As another embodiment of the present disclosure, a power receiving device (3d, 3e, 3f, 3g) is provided that is supplied with power contactlessly from a power transmitting device (2) and is mounted on a moving body (10). This power receiving device is composed of a plurality of first parts (65) and includes a power receiving antenna section (35d), and each of the plurality of first parts is positioned to avoid a deformation point that is a part of the moving body that is subject to deformation.

In this form of power receiving device, the power receiving antenna unit is composed of a plurality of first parts, and each of the plurality of first parts is positioned to avoid the deformed portion of the moving body. This makes it possible to suppress damage to the power receiving antenna unit due to deformation of the moving body, compared to a configuration in which the power receiving antenna unit is positioned at the deformed portion.

1 is a block diagram showing a schematic configuration of a contactless power supply system according to a first embodiment of the present disclosure. FIG. 2 is a perspective view of the AGV according to the first embodiment, as viewed from below. 5 is an explanatory diagram illustrating a schematic diagram of a power receiving antenna section when the AGV in the first embodiment descends a step. FIG. 13 is an explanatory diagram illustrating a power receiving device when the AGV in the second embodiment descends a step; FIG. 13 is a schematic explanatory diagram of the power receiving device when the AGV in the third embodiment descends a step; FIG. 13 is a schematic explanatory diagram of the power receiving device when the AGV in the fourth embodiment descends a step; FIG. 13 is an explanatory diagram illustrating a schematic diagram of a power receiving antenna section when an AGV in a fifth embodiment descends a step.

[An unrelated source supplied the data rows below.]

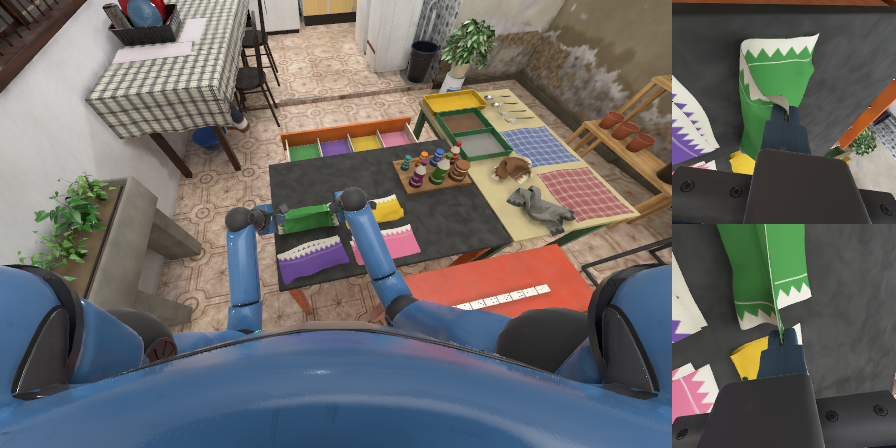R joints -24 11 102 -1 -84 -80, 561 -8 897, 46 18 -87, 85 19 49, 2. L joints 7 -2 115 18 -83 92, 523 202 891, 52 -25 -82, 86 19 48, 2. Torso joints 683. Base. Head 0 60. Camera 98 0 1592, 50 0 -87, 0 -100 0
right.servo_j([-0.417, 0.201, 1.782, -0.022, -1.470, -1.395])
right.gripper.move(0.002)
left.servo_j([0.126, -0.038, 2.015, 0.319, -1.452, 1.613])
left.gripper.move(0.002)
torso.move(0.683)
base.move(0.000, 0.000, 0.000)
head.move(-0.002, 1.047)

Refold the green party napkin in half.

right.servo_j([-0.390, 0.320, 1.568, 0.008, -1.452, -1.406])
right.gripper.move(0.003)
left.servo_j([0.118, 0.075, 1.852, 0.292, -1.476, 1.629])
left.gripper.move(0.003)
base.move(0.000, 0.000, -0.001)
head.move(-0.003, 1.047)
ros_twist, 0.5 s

FIG. 13 is a schematic explanatory diagram of the power receiving device when the AGV in the sixth embodiment descends a step; FIG. 13 is a schematic explanatory diagram of the power receiving device when the AGV in the seventh embodiment descends a step; FIG. 13 is a schematic explanatory diagram of the power receiving device when the AGV in the eighth embodiment descends a step. FIG. 13 is an explanatory diagram of a power receiving antenna section according to another embodiment. FIG.

A. First embodiment:
A1. Configuration of the wireless power supply system:
1, the contactless power supply system 1 includes a power transmission device 2 provided on a road 4 and a power receiving device 3 provided on the side of an AGV (Automatic Guided Vehicle, AGV) 10. The contactless power supply system 1 is a system that can wirelessly supply power from the power transmission device 2 to the AGV 10 while the AGV 10 is traveling or stopped.

As shown in FIG. 2, the AGV 10 in this embodiment includes a front portion 52, a rear portion 53, a connecting portion 51, a cargo bed 50, a pair of drive wheels 43, and a pair of steering wheels 40.

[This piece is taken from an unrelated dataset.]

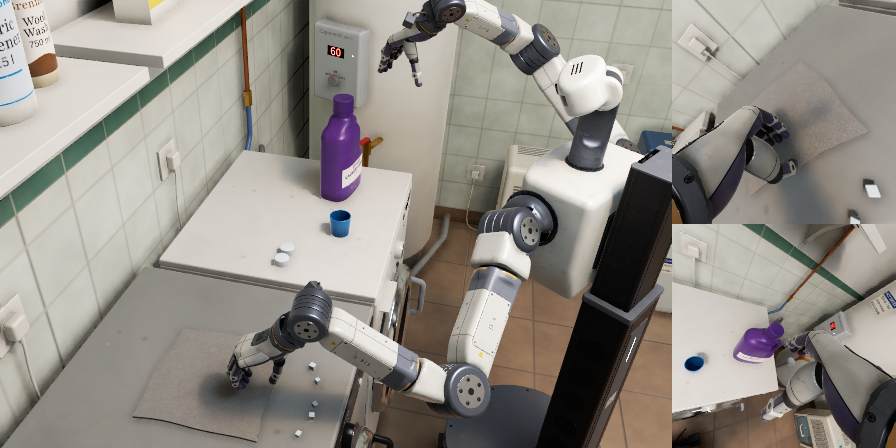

AGV10 is divided into two parts in the front-rear direction of the vehicle. The front part of the two parts is the front part 52, and the rear part is the rear part 53. The connecting part 51 connects the front part 52 and the rear part 53, and functions as a joint in the AGV10. More specifically, when the AGV10 ascends or descends a step or runs over an obstacle, the AGV10 can deform in the vertical direction around the connecting part 51. More specifically, the AGV10 can bend so as to be convex upward around the connecting part 51. This allows the AGV10 to continue running stably even when ascending or descending a step or running over an obstacle. In this embodiment, the part on the underside of the AGV10 that deforms (bends) when the AGV10 ascends or descends a step or runs over an obstacle is called the "deformation part". Deformed areas can occur not only when the AGV 10 moves, but also when the floor surface supporting the AGV 10 in a stopped state changes.

Any type of cargo may be loaded onto the loading platform 50. A pair of drive wheels 43 are provided near the center of the AGV 10 in the fore-aft direction and at the ends in the left-right direction, and drive the AGV 10 forward or backward using driving force transmitted from a motor generator 41 (described below). A pair of steering wheels 40 are provided near the center of the AGV 10 in the left-right direction and at the ends in the fore-aft direction, and change the direction of travel of the AGV 10.

As shown in FIG. 1, the power transmission device 2 on the road 4 side includes a plurality of power transmission coils 21, a plurality of power transmission circuits 24 that supply power by applying an AC voltage to each of the plurality of power transmission coils 21, an external power source 25 that supplies power to the plurality of power transmission circuits 24, and a power transmission control unit 26.

The multiple power transmission coils 21 are installed in a line along the direction of travel of the road 4. The power transmission coils 21 are divided into multiple sectors.

The power transmission circuit 24 converts the DC voltage supplied from the external power source 25 into a high-frequency AC voltage and applies it to the power transmission coil 21. The power transmission circuit 24 includes, for example, an inverter circuit, a filter circuit, and a resonant circuit. Note that the inverter circuit, filter circuit, and resonant circuit are well known, so a description of these will be omitted.

The external power source 25 supplies a DC voltage to the power transmission circuit 24. For example, the external power source 25 supplies power from a system power supply to the power transmission circuit 24 via a power factor correction circuit (PFC). Note that the PFC is not shown. The DC voltage output by the external power source 25 does not have to be a perfect DC voltage, and may include a certain degree of fluctuation (ripple). The power transmission control unit 26 causes the power transmission circuit 24 and the power transmission coil 21 to transmit power.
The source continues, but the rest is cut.